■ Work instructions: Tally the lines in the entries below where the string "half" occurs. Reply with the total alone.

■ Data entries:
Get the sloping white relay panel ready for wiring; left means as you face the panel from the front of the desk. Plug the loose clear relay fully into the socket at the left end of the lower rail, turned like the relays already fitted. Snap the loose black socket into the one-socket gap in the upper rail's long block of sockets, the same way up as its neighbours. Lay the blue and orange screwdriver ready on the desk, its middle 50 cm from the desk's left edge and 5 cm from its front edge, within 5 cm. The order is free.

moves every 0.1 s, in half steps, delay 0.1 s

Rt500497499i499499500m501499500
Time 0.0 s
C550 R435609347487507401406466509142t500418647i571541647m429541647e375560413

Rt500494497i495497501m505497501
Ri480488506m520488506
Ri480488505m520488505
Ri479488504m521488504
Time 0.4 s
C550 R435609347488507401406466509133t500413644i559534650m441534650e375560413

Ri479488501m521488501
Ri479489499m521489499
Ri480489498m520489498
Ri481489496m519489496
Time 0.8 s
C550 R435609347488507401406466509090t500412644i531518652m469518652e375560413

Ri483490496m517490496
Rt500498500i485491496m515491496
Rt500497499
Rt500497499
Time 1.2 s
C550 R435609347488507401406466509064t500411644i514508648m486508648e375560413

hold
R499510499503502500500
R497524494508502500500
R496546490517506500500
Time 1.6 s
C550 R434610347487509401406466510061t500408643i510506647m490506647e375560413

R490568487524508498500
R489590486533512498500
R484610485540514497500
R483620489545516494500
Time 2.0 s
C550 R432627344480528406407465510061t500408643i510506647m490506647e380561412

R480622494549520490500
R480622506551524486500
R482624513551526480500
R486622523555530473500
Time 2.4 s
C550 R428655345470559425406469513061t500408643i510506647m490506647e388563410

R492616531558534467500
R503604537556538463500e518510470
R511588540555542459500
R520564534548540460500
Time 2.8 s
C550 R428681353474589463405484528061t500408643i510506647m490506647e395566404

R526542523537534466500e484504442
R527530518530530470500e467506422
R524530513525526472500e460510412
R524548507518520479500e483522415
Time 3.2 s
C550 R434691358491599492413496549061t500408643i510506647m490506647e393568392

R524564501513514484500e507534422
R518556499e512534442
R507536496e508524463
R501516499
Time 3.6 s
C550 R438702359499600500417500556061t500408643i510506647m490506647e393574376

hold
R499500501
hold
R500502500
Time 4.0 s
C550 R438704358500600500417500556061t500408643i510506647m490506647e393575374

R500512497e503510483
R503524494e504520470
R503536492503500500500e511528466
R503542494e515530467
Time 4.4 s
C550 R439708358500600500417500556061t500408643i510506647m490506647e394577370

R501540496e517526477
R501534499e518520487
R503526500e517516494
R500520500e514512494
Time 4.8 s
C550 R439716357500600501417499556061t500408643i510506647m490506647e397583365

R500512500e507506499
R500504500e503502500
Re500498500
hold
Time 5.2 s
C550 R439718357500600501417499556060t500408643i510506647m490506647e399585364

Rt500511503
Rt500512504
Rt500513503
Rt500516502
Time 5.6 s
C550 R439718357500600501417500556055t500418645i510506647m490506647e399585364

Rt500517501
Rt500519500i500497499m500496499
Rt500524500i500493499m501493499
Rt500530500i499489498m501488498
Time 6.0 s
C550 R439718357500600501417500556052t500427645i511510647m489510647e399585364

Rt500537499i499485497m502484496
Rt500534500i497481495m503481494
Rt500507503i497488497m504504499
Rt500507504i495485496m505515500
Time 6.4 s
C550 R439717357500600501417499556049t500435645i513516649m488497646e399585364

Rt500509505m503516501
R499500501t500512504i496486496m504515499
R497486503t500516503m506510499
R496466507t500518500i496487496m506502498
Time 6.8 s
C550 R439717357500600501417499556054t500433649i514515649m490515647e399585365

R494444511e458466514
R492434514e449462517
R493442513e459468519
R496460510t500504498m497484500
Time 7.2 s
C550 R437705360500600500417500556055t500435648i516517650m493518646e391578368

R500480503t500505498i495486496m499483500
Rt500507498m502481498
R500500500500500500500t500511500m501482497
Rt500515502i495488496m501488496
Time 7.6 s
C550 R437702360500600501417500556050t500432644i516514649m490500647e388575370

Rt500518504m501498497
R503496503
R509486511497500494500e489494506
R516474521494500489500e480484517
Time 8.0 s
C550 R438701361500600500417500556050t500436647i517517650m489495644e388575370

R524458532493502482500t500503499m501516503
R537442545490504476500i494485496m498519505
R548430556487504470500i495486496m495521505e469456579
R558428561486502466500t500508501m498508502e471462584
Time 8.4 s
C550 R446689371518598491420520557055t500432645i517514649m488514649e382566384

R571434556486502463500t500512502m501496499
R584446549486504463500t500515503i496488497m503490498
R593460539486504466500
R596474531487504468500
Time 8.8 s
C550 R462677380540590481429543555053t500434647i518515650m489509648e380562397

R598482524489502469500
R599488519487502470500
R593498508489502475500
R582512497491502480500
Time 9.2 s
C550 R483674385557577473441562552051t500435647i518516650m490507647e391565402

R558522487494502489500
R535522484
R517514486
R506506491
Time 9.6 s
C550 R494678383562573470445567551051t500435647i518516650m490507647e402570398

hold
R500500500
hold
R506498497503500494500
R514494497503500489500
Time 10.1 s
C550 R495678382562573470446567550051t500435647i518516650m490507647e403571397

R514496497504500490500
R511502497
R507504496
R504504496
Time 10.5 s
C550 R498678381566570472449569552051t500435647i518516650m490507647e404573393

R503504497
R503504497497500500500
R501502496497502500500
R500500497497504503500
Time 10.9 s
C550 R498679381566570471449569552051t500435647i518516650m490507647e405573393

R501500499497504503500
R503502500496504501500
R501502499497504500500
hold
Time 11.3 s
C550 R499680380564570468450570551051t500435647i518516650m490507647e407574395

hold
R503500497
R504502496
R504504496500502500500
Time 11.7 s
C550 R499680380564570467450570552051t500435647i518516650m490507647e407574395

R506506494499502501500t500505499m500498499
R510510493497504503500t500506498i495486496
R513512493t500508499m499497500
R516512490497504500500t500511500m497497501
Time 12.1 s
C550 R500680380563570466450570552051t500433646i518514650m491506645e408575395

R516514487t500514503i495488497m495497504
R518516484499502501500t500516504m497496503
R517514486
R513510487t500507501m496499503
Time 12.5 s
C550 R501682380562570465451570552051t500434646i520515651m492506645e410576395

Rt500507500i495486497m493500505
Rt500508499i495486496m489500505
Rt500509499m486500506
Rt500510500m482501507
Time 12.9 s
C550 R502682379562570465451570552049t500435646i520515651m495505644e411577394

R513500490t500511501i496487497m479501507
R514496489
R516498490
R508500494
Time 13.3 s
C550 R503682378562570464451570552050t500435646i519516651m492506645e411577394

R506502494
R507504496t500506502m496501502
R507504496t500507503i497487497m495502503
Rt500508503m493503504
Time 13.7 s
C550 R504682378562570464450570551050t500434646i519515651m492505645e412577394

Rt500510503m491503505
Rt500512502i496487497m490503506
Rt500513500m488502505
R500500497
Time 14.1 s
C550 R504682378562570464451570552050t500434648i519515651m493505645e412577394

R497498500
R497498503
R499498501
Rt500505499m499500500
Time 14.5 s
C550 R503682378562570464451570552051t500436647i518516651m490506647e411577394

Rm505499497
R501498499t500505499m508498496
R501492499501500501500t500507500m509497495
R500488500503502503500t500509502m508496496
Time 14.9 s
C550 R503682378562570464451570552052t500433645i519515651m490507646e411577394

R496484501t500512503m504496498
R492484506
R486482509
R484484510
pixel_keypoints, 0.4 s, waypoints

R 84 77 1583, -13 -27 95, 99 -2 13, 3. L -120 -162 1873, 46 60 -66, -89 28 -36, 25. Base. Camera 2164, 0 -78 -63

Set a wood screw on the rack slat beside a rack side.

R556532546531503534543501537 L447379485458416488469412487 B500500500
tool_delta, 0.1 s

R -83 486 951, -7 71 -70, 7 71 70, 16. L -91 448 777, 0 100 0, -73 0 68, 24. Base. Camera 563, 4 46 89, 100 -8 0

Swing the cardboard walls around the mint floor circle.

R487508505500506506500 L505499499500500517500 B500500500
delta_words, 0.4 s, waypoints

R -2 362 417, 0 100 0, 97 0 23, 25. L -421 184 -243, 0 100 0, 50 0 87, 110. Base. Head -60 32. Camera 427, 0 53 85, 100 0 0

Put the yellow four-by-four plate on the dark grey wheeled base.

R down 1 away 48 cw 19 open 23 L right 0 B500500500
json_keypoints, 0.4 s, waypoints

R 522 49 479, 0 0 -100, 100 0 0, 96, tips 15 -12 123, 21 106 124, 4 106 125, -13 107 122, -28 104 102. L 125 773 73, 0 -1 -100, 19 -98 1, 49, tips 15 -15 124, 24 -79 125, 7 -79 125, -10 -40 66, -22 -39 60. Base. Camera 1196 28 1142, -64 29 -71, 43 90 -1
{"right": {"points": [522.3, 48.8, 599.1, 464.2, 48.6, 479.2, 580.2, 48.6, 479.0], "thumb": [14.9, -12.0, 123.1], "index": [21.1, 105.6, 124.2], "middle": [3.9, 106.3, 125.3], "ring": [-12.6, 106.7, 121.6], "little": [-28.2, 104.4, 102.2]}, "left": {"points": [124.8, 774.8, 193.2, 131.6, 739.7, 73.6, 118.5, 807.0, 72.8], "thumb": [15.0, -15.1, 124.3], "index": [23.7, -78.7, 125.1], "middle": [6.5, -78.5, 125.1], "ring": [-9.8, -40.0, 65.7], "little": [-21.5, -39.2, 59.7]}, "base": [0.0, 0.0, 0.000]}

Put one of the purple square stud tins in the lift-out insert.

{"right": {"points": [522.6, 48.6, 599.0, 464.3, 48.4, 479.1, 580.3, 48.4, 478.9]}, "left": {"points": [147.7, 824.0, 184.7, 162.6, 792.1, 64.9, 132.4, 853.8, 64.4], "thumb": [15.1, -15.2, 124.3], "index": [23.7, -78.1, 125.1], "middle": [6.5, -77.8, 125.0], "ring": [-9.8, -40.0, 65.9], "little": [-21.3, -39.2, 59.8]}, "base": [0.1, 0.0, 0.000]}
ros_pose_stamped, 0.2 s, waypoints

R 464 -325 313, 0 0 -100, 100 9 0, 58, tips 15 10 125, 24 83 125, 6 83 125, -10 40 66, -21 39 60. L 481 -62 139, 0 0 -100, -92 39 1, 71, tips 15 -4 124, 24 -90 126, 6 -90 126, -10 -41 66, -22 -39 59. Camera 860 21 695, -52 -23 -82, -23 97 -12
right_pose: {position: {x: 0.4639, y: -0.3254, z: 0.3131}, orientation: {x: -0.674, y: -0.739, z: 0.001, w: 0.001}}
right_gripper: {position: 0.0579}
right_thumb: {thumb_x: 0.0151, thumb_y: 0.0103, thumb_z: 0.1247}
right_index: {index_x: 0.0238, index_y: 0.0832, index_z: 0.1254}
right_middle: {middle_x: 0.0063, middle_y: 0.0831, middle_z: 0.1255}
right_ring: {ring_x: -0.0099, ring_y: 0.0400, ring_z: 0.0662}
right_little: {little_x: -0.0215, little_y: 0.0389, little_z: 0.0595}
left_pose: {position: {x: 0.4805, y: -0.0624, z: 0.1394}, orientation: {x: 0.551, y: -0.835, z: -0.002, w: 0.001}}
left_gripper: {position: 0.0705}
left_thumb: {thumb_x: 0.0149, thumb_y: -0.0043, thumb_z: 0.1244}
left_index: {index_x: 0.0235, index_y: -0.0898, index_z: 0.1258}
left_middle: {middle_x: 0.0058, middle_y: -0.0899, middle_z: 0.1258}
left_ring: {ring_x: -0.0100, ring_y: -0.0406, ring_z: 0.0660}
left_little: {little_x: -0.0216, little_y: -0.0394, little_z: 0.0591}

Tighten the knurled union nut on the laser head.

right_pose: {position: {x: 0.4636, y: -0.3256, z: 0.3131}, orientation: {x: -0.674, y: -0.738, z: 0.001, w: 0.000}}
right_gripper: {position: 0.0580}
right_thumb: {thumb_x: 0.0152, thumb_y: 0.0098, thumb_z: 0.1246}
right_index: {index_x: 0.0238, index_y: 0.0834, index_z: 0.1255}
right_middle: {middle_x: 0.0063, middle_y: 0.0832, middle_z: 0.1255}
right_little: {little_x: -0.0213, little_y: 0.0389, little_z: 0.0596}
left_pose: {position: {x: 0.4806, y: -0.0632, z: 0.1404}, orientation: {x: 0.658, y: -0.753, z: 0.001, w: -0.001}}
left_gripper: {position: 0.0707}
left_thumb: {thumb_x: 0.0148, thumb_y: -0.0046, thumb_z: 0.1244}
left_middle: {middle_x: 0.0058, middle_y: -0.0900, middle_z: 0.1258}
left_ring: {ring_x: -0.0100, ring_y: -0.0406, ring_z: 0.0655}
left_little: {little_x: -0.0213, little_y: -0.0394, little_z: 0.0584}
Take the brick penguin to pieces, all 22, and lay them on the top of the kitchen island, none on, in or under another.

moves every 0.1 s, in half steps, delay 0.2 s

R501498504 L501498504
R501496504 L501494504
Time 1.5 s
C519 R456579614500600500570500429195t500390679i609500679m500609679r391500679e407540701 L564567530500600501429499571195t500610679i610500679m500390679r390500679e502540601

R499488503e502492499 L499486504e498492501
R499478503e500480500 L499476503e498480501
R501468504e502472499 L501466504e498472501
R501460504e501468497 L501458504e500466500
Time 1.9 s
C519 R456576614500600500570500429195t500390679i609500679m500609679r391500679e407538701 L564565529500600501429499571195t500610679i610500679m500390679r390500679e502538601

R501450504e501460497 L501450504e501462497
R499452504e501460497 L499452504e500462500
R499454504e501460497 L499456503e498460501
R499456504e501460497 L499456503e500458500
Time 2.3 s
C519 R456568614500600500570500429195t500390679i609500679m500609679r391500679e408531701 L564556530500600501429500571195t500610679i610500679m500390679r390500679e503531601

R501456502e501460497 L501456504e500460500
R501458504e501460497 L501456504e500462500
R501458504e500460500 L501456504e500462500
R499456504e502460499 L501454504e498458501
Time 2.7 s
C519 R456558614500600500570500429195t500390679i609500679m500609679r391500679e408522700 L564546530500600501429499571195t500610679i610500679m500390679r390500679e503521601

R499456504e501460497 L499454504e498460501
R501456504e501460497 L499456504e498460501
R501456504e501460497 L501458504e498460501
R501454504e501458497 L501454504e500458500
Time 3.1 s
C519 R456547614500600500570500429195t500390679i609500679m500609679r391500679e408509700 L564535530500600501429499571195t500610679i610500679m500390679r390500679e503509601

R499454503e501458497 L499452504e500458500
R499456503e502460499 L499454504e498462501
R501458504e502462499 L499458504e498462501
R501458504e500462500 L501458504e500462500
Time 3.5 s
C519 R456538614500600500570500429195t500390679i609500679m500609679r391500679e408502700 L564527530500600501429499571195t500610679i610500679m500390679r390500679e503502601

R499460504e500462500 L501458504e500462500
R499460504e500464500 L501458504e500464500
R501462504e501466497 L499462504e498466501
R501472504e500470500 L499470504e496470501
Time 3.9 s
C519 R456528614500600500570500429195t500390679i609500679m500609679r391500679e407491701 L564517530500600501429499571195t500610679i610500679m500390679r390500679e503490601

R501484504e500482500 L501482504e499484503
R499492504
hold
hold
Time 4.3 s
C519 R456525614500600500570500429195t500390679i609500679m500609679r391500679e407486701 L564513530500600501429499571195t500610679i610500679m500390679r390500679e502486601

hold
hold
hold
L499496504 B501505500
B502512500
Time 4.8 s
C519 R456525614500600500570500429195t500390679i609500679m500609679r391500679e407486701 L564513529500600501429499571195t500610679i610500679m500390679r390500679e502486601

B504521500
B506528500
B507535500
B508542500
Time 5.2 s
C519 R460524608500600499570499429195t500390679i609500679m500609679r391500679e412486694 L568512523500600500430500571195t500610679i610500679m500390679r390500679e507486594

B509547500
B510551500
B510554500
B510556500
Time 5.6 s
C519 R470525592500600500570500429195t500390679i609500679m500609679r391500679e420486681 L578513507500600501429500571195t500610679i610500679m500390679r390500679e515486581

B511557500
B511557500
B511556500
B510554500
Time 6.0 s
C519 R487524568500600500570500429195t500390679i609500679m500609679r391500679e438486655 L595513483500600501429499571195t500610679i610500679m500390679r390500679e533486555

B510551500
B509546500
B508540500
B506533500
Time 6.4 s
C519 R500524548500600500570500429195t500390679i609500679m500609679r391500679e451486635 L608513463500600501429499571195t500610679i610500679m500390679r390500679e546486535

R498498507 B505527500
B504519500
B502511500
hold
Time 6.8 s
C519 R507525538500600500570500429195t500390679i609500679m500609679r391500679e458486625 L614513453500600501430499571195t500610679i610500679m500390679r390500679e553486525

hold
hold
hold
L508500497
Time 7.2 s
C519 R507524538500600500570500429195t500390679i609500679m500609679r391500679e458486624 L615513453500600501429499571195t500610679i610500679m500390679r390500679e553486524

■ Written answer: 2